1.2 What this volume is about

It is straightforward to apply the D-score methodology, as explained in Chapter I: Turning milestones into measurement, for measurements observed by one instrument. In practice, however, there is a complication. We often need to deal with multiple, partially overlapping tools. For example, our data may contain

  • different versions of the same instrument (e.g., Bayley I, II and III);
  • different language versions of the same tool;
  • different tools administered to the same sample;
  • different tools administered to different samples;
  • and so on.

Since there are over 150 different instruments to measure child development (L. C. H. Fernald et al. 2017), the chances are high that our data also hold data observed by multiple tools.
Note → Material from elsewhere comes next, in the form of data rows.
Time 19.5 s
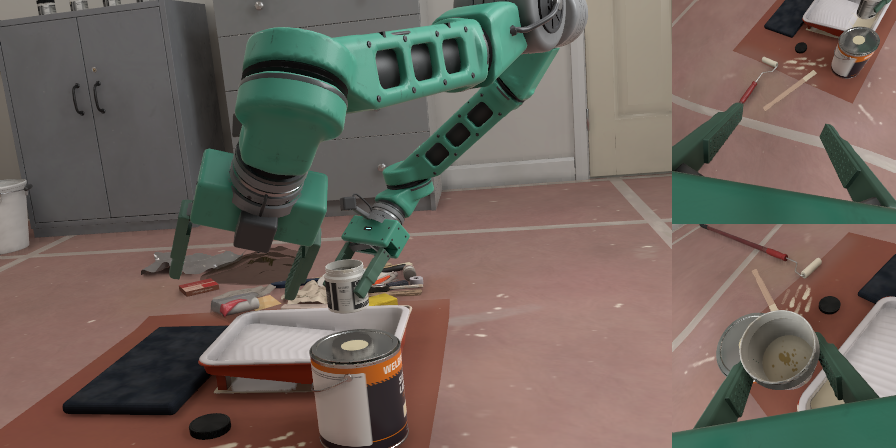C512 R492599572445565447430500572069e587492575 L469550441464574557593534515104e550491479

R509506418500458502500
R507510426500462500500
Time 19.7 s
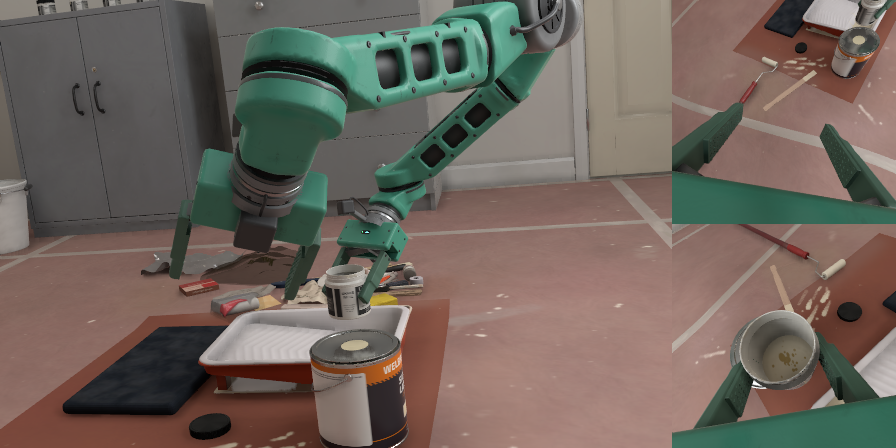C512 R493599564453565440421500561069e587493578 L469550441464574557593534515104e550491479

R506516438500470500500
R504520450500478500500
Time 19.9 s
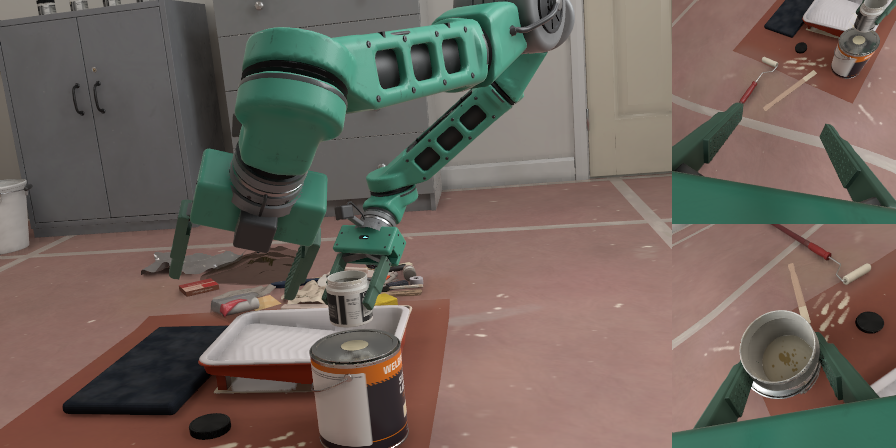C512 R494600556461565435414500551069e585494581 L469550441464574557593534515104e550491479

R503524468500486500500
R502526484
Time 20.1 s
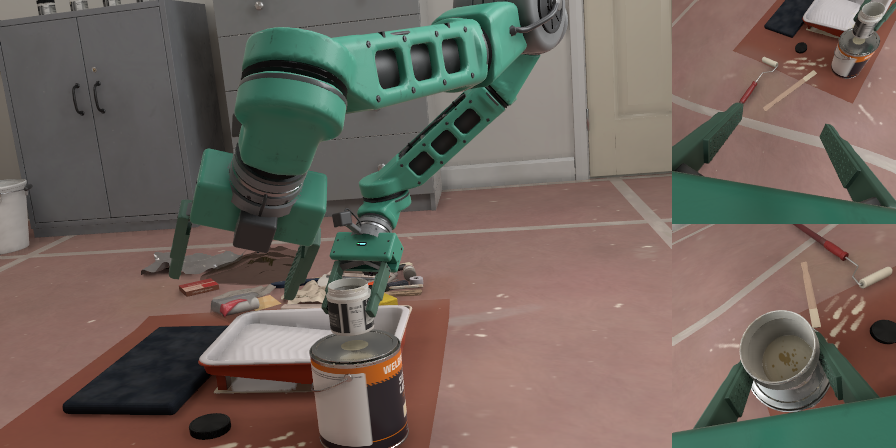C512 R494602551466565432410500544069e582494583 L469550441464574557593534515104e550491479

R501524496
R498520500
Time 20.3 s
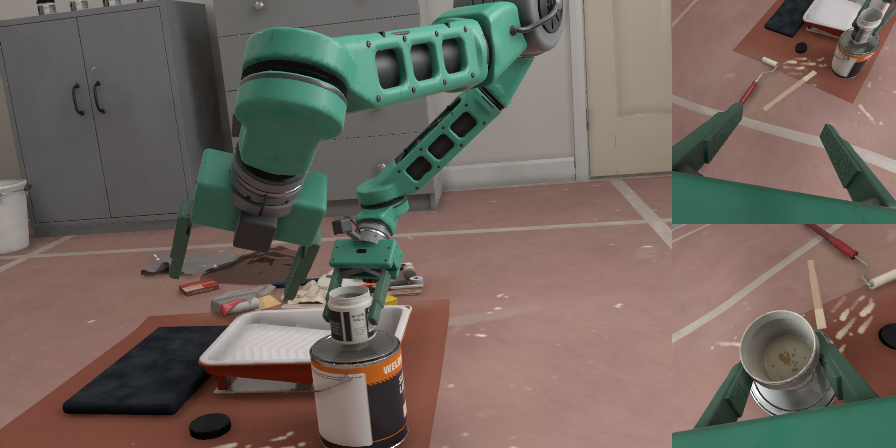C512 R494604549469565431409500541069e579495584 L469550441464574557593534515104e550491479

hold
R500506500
It is not apparent how to obtain comparable scores from different instruments. Tools may have idiosyncratic instructions to calculate total scores, distinctive domain definitions, unique compositions of norm groups, different floors and ceilings, or combinations of these.

This chapter addresses the problem how to define and calculate the D-score based on data coming from multiple sources, using various instruments administered at varying ages. We explain techniques that systematically exploit the overlap between tools to create comparable scores. For example, many instruments have variations on milestones like Can stack two blocks, Can stand or Says baba. By carefully mapping out the similarities between instruments, we can construct a constrained measurement model informed by subject matter knowledge. As a result, we can map different instruments onto the same scale.

Many of the techniques are well known within psychometrics and educational research. This chapter translates the concepts to the field of child development.